Dans sa version extrême, celle que défend et incarne Justin Trudeau lui-même, le multiculturalisme conduit à la négation d’un socle commun. Or, il se trouve que ce socle, la plupart des Québécois, souverainistes ou non, cherchent depuis toujours à le pérenniser. Ce « patrimoine » englobe aujourd’hui la langue française, quatre siècles d’histoire, une culture spécifique, des institutions politiques, sociales et économiques distinctes telles que le Mouvement Desjardins, le Chantier de l’économie sociale et la Caisse de dépôt : un ensemble qui constitue le « modèle québécois ».

Dans ce Canada devenu un état postnational — comme se plaît à le dire son premier ministre — où vivent côte à côte les communautés et où « il n’y a pas d’identité fondamentale, pas de courant dominant », il n’y a donc pas de place pour la nation québécoise. Justin Trudeau lui-même, en 2007, un an après l’adoption par la Chambre des communes d’une motion, pourtant sans portée concrète, qui affirmait que les « Québécois forment une nation dans le Canada uni », la reniait tout simplement.

Selon sa vision, le Canada n’est que l’addition d’individus inclus de facto dans un des très nombreux groupes ethniques composant le pays, dont, parmi eux, les Canadiens français. Lui-même, dans son autobiographie, Terrain d’entente, raconte comment, en bon multiculturaliste, il est né Canadien français, et que, vivant à Vancouver, il est revenu à Montréal pour épouser une femme de son « ethnie », expliquant qu’il lui était difficile de s’imaginer passer le reste de sa vie avec quelqu’un qui ne partageait ni sa langue ni sa culture.

En son coeur même, le multiculturalisme est une arme politique déjà utilisée par Trudeau père pour mieux rejeter l’existence de la nation québécoise dans un ensemble plus vaste, où elle ne peut qu’être niée, banalisée, marginalisée. Le multiculturalisme« hardcore » s’attaque insidieusement à l’image qu’ont les Québécois d’eux-mêmes pour constamment les ramener au statut de minorité comme les autres au sein du Canada.

Il n’est donc pas étonnant de voir l’insécurité identitaire gagner du terrain au Québec et prendre, dans certains cas, la forme de la peur irrationnelle et du rejet de l’autre. Comment peut-on être confiant quant à l’avenir et croire que la nation n’est pas appelée à disparaître d’ici quelques générations si, dès aujourd’hui, d’aucuns décrètent qu’elle n’existe déjà plus ?

Pourtant, il y a d’autres façons de gérer la diversité dans nos sociétés. Commençons — urgemment — par déconstruire la « ségrégation scolaire » qui afflige certaines de nos écoles, particulièrement à Montréal, et qui perpétue les fractures entre la majorité et les minorités ! Dans trop d’écoles, la « majorité francophone de vieille ascendance » — dixit Gérard Bouchard — est absente ou presque. La mixité scolaire doit devenir la norme, sinon comment se connaître et se reconnaître, comment sortir de l’entre-soi, comment espérer construire une citoyenneté commune ? Pour y arriver, de vigoureuses politiques publiques en matière d’urbanisme, de retour de familles franco-québécoises sur l’île de Montréal et de répartition des nouveaux arrivants sur tout le territoire s’imposent.

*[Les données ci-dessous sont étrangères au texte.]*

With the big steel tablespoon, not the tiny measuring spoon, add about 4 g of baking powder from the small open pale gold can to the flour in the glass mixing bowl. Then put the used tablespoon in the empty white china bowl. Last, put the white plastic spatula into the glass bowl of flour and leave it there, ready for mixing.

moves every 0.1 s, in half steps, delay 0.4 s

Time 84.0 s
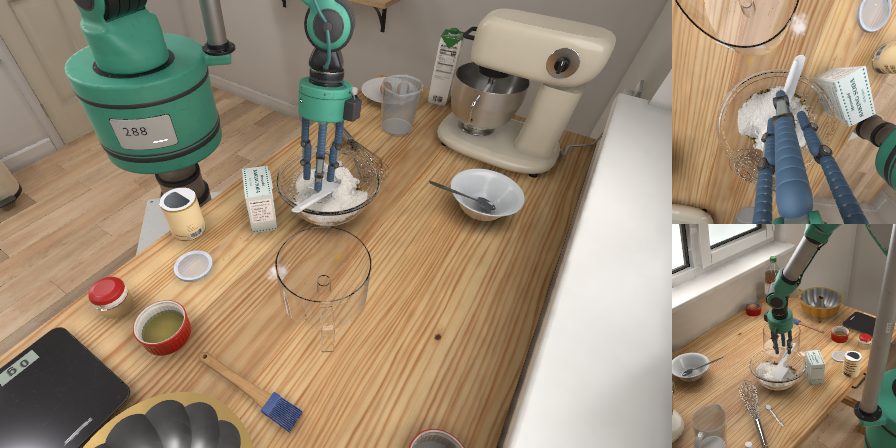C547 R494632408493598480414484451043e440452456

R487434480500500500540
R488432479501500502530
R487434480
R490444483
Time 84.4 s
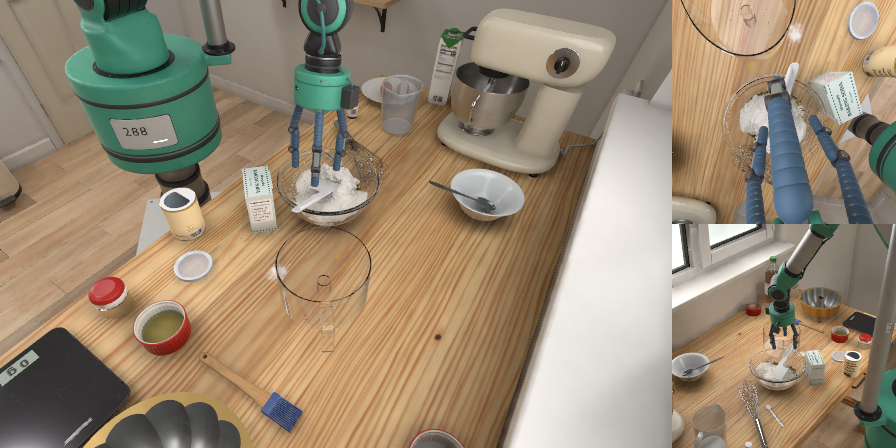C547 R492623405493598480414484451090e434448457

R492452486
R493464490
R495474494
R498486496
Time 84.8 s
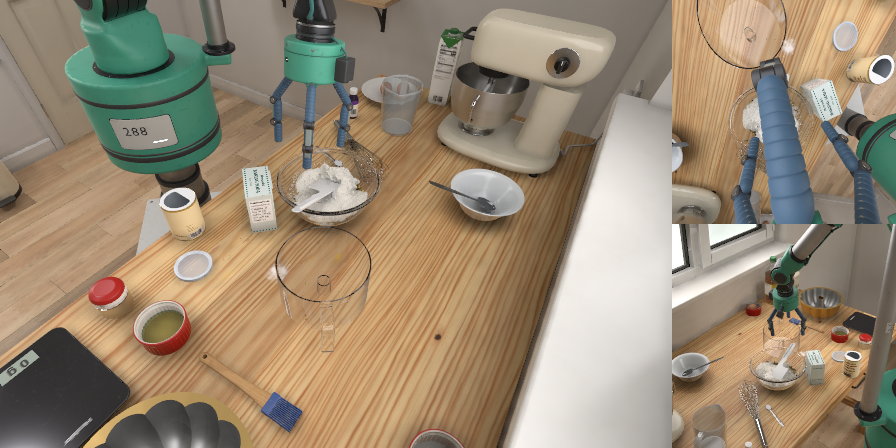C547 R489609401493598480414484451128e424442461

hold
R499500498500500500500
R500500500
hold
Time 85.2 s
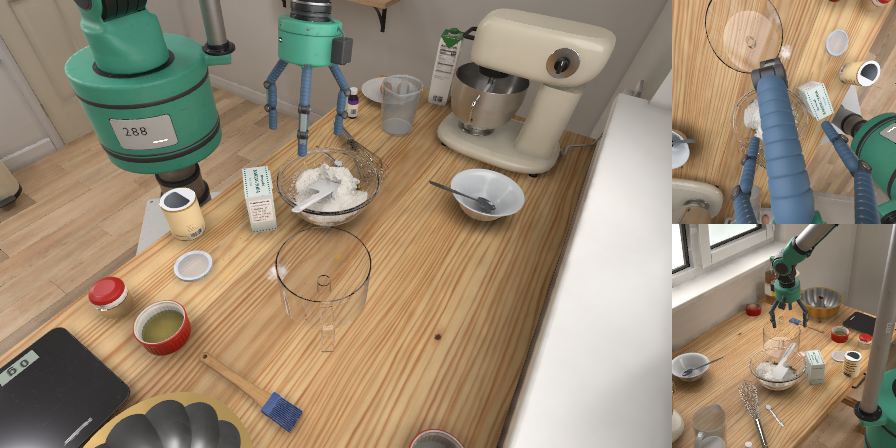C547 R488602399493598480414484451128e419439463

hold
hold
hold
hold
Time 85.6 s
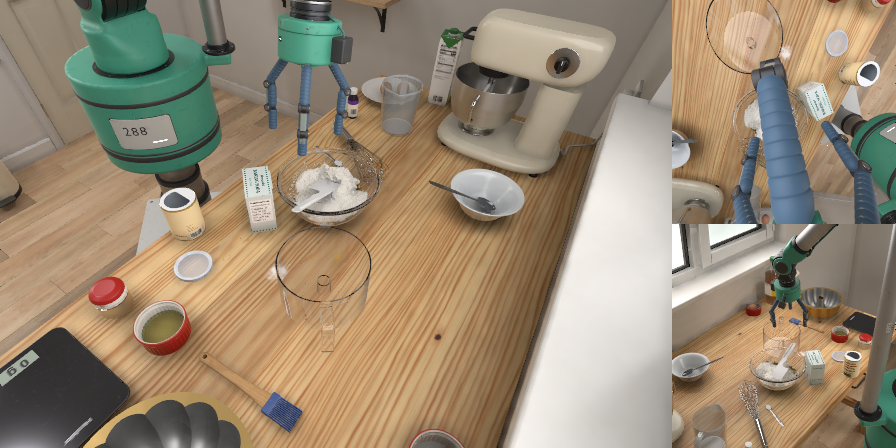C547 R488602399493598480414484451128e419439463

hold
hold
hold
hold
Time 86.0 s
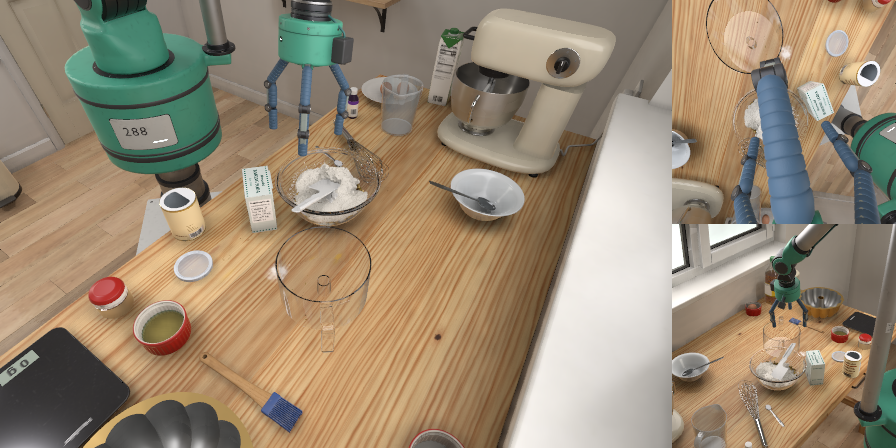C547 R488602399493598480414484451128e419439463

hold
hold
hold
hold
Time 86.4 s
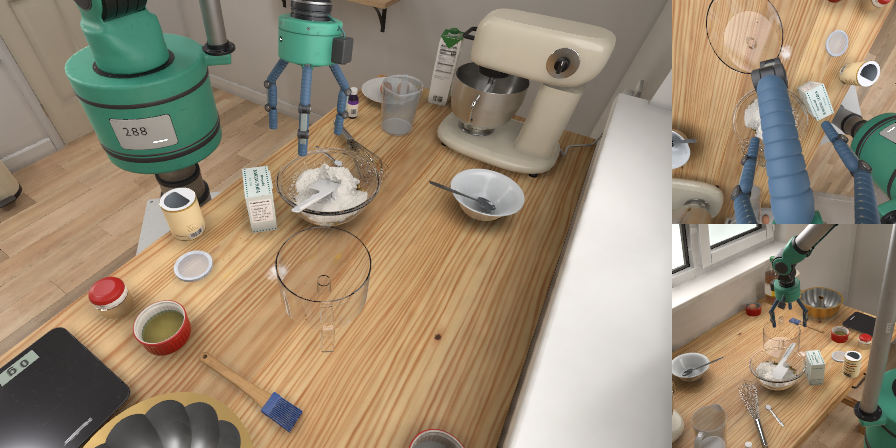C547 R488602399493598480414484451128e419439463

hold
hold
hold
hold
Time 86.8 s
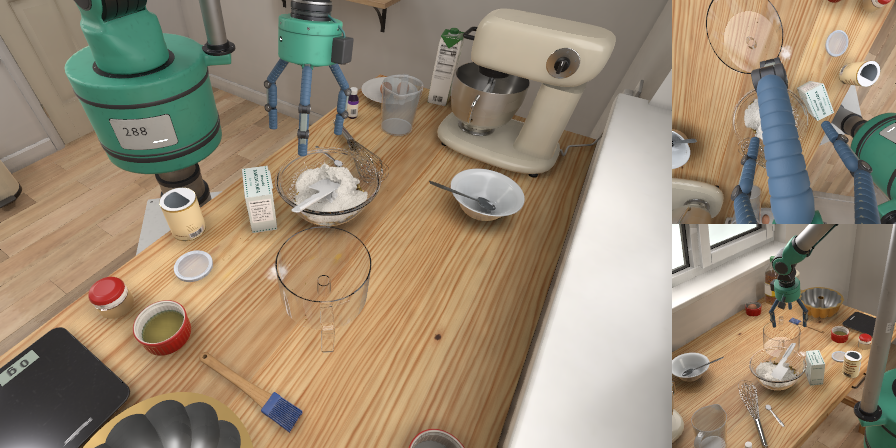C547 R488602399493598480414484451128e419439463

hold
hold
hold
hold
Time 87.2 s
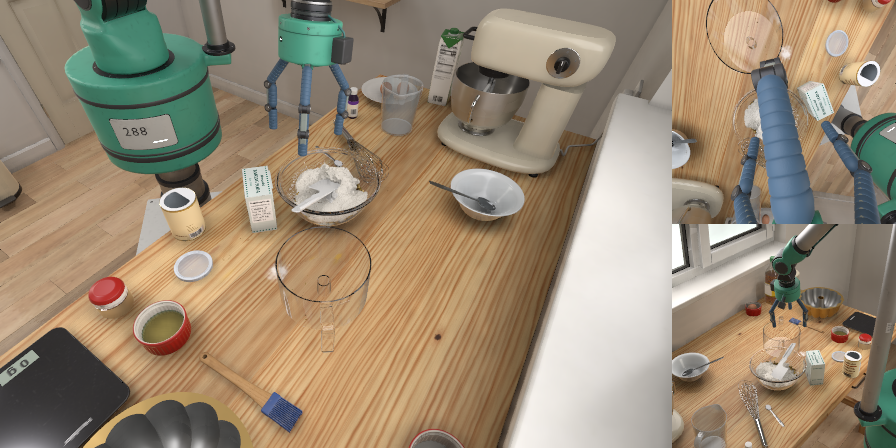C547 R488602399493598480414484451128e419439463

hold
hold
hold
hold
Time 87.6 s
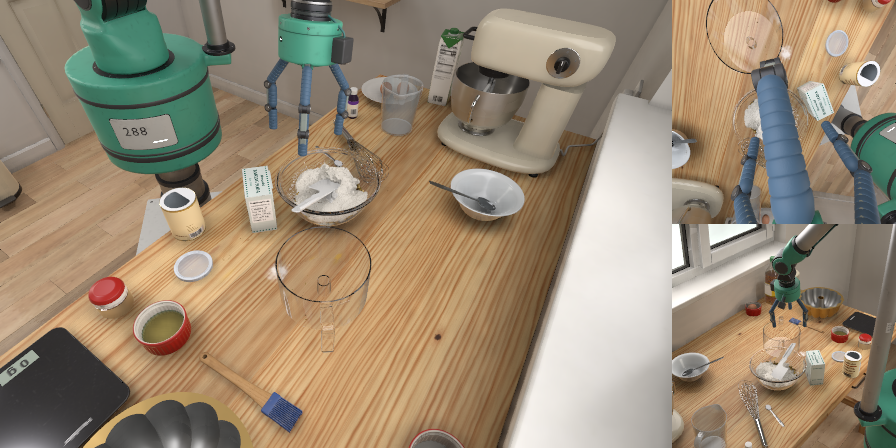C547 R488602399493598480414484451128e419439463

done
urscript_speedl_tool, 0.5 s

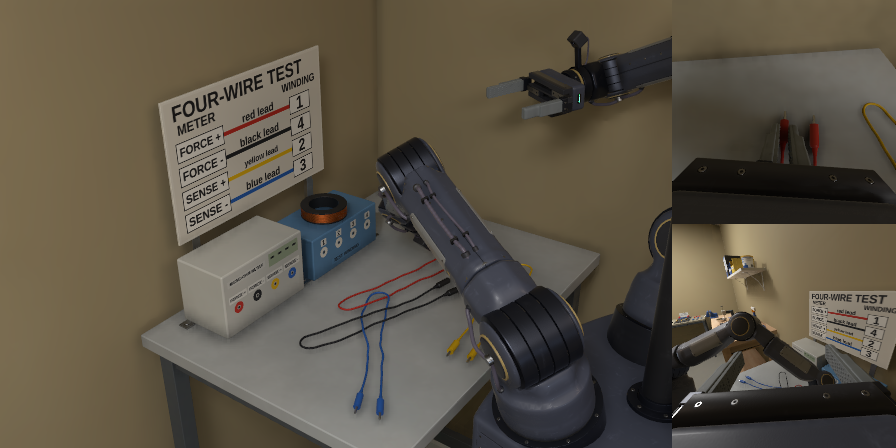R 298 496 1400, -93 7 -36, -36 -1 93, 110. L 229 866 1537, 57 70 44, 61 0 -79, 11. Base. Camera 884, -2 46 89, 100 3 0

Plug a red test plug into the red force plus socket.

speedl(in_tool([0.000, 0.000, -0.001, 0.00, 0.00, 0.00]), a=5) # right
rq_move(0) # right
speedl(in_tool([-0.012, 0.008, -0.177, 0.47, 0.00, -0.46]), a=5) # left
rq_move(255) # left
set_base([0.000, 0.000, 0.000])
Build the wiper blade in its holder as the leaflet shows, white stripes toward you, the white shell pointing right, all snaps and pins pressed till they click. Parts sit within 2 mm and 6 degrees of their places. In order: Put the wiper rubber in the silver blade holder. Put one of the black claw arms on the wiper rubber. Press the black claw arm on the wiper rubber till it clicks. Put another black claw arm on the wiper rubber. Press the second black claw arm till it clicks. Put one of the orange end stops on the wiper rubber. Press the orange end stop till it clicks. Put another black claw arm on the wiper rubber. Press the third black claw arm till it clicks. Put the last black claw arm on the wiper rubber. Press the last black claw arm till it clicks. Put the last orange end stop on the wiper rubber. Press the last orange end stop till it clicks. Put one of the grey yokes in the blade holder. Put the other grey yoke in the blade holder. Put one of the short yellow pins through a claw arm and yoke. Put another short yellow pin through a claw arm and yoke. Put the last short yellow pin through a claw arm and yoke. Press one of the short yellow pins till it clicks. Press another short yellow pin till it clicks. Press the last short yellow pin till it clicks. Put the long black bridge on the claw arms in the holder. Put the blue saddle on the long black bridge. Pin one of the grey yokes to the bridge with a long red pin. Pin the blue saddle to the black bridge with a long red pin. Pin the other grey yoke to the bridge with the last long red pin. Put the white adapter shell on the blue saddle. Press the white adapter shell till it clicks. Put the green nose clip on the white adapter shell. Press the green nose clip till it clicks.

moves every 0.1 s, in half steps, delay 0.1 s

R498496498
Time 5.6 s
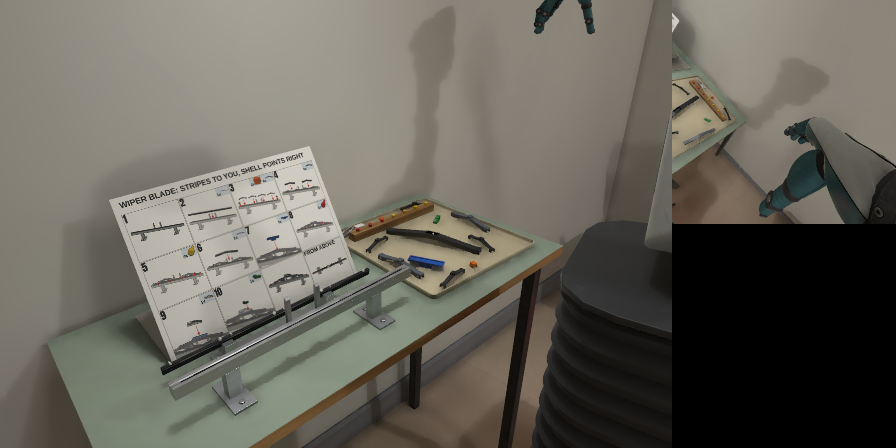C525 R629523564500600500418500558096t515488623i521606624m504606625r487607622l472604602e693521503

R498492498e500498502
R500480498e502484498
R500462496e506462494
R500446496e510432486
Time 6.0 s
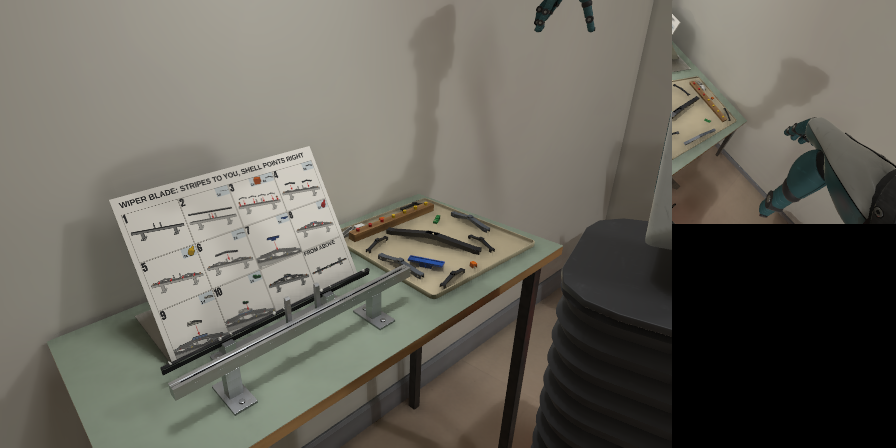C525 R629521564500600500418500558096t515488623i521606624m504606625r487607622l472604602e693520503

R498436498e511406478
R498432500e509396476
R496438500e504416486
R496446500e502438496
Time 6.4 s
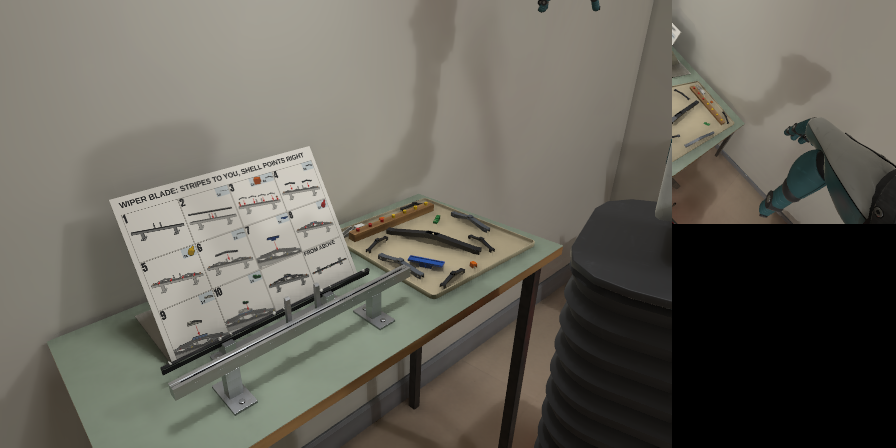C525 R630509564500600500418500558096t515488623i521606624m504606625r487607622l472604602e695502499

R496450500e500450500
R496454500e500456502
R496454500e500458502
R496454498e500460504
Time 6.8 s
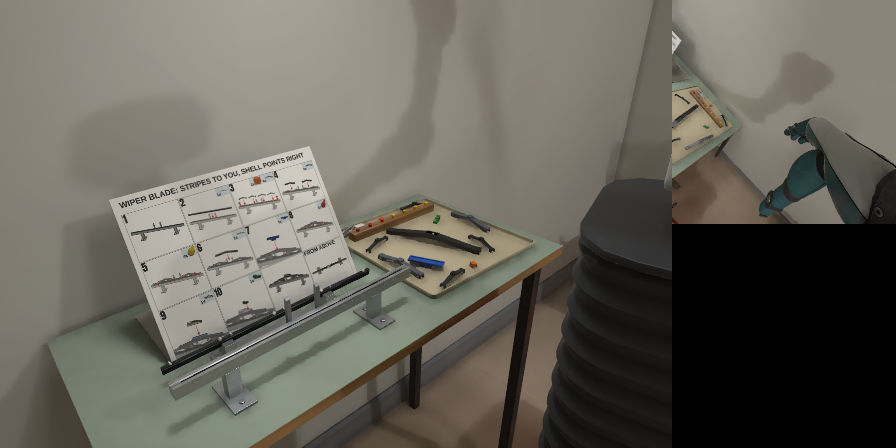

Il y a aussi bien sûr la laïcité à instaurer, projet aujourd’hui inachevé, parce que, quoiqu’en disent les bien pensants de droite comme de gauche, elle stimule l’inclusion, le rapprochement interculturel et la cohésion sociale. La laïcité libère et émancipe : comment oublier que le Québec s’est modernisé en se laïcisant au moment de la Révolution tranquille ? À ces deux éléments doit s’ajouter l’adoption d’une nécessaire nouvelle loi 101 qui étendrait l’obligation de franciser les entreprises de plus petite taille pour favoriser en milieu de travail l’intégration et l’échange.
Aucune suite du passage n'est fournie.